Machine Learning is easy, at least, on a superficial level. You have some numerical array (maybe you call them tensors, because of high dimensionality, sometimes). Thats your input. Sometimes you throw away some features, if you have too many dimensions. Then you import some model from some library and just call
model.fit(x_train, y_train) That’s it! Your so hyped ML model is ready that can predict something.
Everything sounds simple enough! Let me complicate the thing a little bit. You want to predict label in Iris dataset, that’s easy. You can feed the input data to your model as is, it’s easy. Now just think about sound as input. Say I want to decide the tone of the voice sample has which emotion. How would I give the audio input to my model.
Let’s take an idea. Run the following code with your favourite audio file,
For 10 sec file sampled @ 44KHz you will have an array of 440,000 dimension. Now most of the data is useless, just like most of the pixels in image file. So although you can directly give your raw array as input to your model, chances are high you are not going to get anything useful from it.
This is the reason use use more efficient representations of speech, mostly Spectrogramor MFCC (Well they are almost the same thing in physical sense).
Some things needs to be remembered here i.e. if we are using compressed feature-set. We are obviously discarding some features. But the hope is, we discard most of the noise and keep most of the useful features, when using a encoding technique. But, still the question remains, at least from a superficial level, if we keep all the feature (assuming cost/hardware is not an issue) will it give better result. Maybe you should start at Curse of Dimensionality, if you want to study this in detail.
So lets start with, what is a spectrogram? it’s simple,
- first, it decomposes a signal into its component frequencies,
- Now, it plots those frequencies over time,
For example take this,
The left part, is a wave at 200HZ, the way we usually see in basic science book. The right representation actually shows, which frequencies are present at what time. Still this is not enough, because in practical life not all frequencies present in a signal have same amplitude (That’s how we understand, foreground sound and all other background noise). So all spectrograms are actually a 3-dimensional array that represents, a signal over time. To visually represent it, we just color code a spectrogram to represent a 3D array in 2D monitor. For example take this one,
This is a real taken example taken from a kaggle notebook. Here the different colors denotes different levels of amplitude. Just one thing to remember, in most practical cases, we use log scale for amplitude (i.e. the colors of a spectrogram). That’s it. Almost everything we do in sound (or any kind of signal processing) starts from here.
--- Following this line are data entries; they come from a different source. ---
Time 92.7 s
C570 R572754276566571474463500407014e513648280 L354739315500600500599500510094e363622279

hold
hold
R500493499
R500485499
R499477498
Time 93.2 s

One criteria for generating spectrogram is getting all component frequencies of a signal and their corresponding amplitudes. To find that, we need some math. Well, there is at least something useful I learned in first Engineering Math paper (Although I didn’t realize it that time). There is some magic named Fourier transform. Honestly you really don’t need to know what calculation Fourier transform does under the hood, because you will always have some helper function to take all the heavy lifting of calculation spectrogram.
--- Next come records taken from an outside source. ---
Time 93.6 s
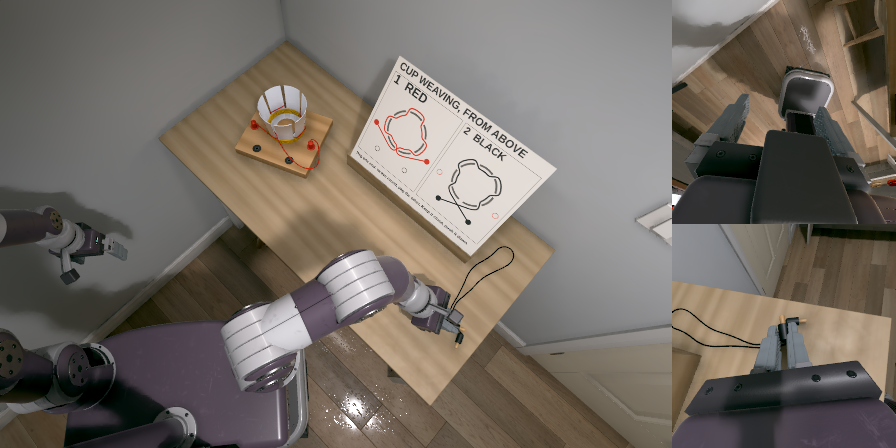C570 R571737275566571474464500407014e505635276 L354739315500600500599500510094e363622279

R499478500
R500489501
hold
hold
So what kind of special job MFCC does, if spectrogram explains everything. Lets go a bit deeper.
Normally we express frequencies in Hertz scale e.g. the way we plotted the above spectrogram. That is fine sometimes, but our hearing is not equally sensitive to all frequencies. Mel scale is another scale of measurement just like Heartz. But by definition, Mel Scale takes human perception of audio signal into account.
What this gibberish means is, the numbers expressed in Mel Scale are more representative of human perception. Thus Mel Scale representation usually makes computers understand speech more like human, less like machines.
What happens in MFCC is we derive our audio encoding from a spectrogram expressed in Mel Scale, instead of Heartz (Yes! there are more steps involved in actual scenario, but this is the step that makes it more like human).
There are a lot of encoding techniques available, except MFCC. But I tried to explain MFCC, because it give nice result in most the cases. And honestly, we don’t need to work on signal representation, unless we are working Signal Engineering itself, not Machine Learning. For ML engineers MFCC does just fine in most of the cases.
Anyway, this is already 3 in morning. And it’s time to finish this post. I’ll try to write about other things, as an when I come across.